No siempre la voz del pueblo es la voz de Dios
Este es el único día del año en que se pueden leer dos lecturas del
Evangelio. El primero, nos relata la entrada de Jesús a Jerusalén. El segundo,
las últimas horas de Jesús sobre la tierra: desde la última Cena con sus
apóstoles hasta su crucifixión y muerte en cruz.
Los dos pasajes del Evangelio que escuchamos hoy en nuestra Santa Misa nos
muestran cuán volubles pueden ser nuestras emociones. En el primer Evangelio
escuchamos cómo el pueblo de Israel que se encontraba en Jerusalén para las
fiestas de Pascua, alabó la entrada de Jesús en la ciudad Santa: “¡Hosanna!
¡Viva el Hijo de David! ¡Bendito el que viene en nombre del Señor! ¡Hosanna en
el cielo!”. Ese mismo pueblo, unos días después, reunidos en el Enlosado, con
Pilatos al frente, pidió la libertad de Barrabás. «Pilato les dijo: “¿Y qué voy
a hacer con Jesús, que se dice el Mesías?” Respondieron todos: “Crucifícalo”.

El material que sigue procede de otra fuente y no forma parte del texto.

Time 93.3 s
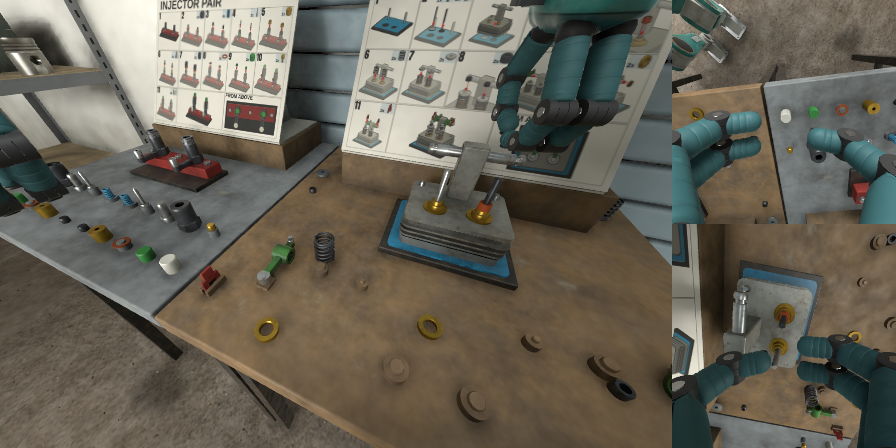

Pilato preguntó: “Pero, ¿qué mal ha hecho?” Mas ellos seguían gritando cada vez
con más fuerza: “¡Crucifícalo!”»
Porque muchos hagan algo malo eso no lo convierte en bueno, y porque muchos
dejen de hacer algo bueno, hacerlo no es malo. Nosotros poseemos un modo de
conocer muy limitado: solo podemos conocer parcialmente, pero además lo poco
que conocemos puede verse viciado por nuestros sentimientos. Una persona con
una vida ejemplar puede ver destrozada su vida por personas con el corazón
envenenado. Eso pasa mucho en la política.
Si muchos hacen algo malo, seguirá siendo malo. No podemos escondernos en
el hecho de que “los demás lo hacen”. Igual, si muchos no hacen algo bueno, no
hacerlo nunca será bueno: siempre será malo. La bondad o maldad no radica en
que lo haga la mayoría, sino si es adecuado la Voluntad de Dios o no.
Por eso, hemos de procurar conocer la Voluntad de Dios para saber cuándo
hacemos algo bueno o algo malo. No debemos dejarnos llevar por lo que dicen los
demás ni por lo que hagan los demás. Ciertamente, resulta muy duro para algunos
resistir a la moda, o a lo que hacen o dejan de hacer la mayoría de las
personas. Esas personas, lamentablemente, han hecho de su ideal no ser felices:
no deciden por sí mismos, deciden por la presión social. El resultado es
ineludible: no serán jamás felices porque se desgastarán agradando a los demás.
Si no tenemos este criterio claro, podemos reeditar la actitud de los que
se encontraban reunidos en Jerusalén y hacer tal vez lo peor que ha ocurrido en
la historia: pedir la muerte del Hijo de Dios.